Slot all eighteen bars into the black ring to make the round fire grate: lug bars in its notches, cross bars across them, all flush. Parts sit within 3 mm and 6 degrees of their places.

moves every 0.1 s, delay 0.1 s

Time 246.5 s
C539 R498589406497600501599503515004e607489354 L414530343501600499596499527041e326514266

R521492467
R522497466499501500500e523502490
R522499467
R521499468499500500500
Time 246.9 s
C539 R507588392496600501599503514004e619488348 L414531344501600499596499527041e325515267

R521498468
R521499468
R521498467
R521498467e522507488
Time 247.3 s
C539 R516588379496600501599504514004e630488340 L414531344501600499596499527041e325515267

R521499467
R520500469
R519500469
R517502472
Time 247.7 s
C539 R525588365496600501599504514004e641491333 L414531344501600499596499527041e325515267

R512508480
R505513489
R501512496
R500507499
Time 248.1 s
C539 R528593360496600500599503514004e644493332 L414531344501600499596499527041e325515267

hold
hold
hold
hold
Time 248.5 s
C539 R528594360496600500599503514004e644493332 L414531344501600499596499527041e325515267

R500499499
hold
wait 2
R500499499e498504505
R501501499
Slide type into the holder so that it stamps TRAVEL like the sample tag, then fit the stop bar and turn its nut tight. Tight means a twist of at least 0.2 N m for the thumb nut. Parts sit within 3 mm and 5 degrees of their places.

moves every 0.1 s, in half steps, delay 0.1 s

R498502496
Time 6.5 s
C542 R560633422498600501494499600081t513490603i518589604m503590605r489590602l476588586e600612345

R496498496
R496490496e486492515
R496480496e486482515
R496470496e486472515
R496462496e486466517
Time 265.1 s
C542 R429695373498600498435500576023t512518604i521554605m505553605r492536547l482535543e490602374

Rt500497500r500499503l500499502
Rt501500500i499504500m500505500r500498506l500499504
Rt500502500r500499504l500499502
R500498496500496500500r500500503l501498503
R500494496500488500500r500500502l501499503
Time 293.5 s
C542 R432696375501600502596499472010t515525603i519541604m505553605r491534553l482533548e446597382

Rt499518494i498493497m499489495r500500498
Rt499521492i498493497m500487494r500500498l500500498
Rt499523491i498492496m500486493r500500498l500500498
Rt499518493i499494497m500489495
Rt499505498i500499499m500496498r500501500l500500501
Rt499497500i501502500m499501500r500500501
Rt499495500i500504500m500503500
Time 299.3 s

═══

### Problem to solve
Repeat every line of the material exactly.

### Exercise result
Slot all eighteen bars into the black ring to make the round fire grate: lug bars in its notches, cross bars across them, all flush. Parts sit within 3 mm and 6 degrees of their places.

moves every 0.1 s, delay 0.1 s

Time 246.5 s
C539 R498589406497600501599503515004e607489354 L414530343501600499596499527041e326514266

R521492467
R522497466499501500500e523502490
R522499467
R521499468499500500500
Time 246.9 s
C539 R507588392496600501599503514004e619488348 L414531344501600499596499527041e325515267

R521498468
R521499468
R521498467
R521498467e522507488
Time 247.3 s
C539 R516588379496600501599504514004e630488340 L414531344501600499596499527041e325515267

R521499467
R520500469
R519500469
R517502472
Time 247.7 s
C539 R525588365496600501599504514004e641491333 L414531344501600499596499527041e325515267

R512508480
R505513489
R501512496
R500507499
Time 248.1 s
C539 R528593360496600500599503514004e644493332 L414531344501600499596499527041e325515267

hold
hold
hold
hold
Time 248.5 s
C539 R528594360496600500599503514004e644493332 L414531344501600499596499527041e325515267

R500499499
hold
wait 2
R500499499e498504505
R501501499
Slide type into the holder so that it stamps TRAVEL like the sample tag, then fit the stop bar and turn its nut tight. Tight means a twist of at least 0.2 N m for the thumb nut. Parts sit within 3 mm and 5 degrees of their places.

moves every 0.1 s, in half steps, delay 0.1 s

R498502496
Time 6.5 s
C542 R560633422498600501494499600081t513490603i518589604m503590605r489590602l476588586e600612345

R496498496
R496490496e486492515
R496480496e486482515
R496470496e486472515
R496462496e486466517
Time 265.1 s
C542 R429695373498600498435500576023t512518604i521554605m505553605r492536547l482535543e490602374

Rt500497500r500499503l500499502
Rt501500500i499504500m500505500r500498506l500499504
Rt500502500r500499504l500499502
R500498496500496500500r500500503l501498503
R500494496500488500500r500500502l501499503
Time 293.5 s
C542 R432696375501600502596499472010t515525603i519541604m505553605r491534553l482533548e446597382

Rt499518494i498493497m499489495r500500498
Rt499521492i498493497m500487494r500500498l500500498
Rt499523491i498492496m500486493r500500498l500500498
Rt499518493i499494497m500489495
Rt499505498i500499499m500496498r500501500l500500501
Rt499497500i501502500m499501500r500500501
Rt499495500i500504500m500503500
Time 299.3 s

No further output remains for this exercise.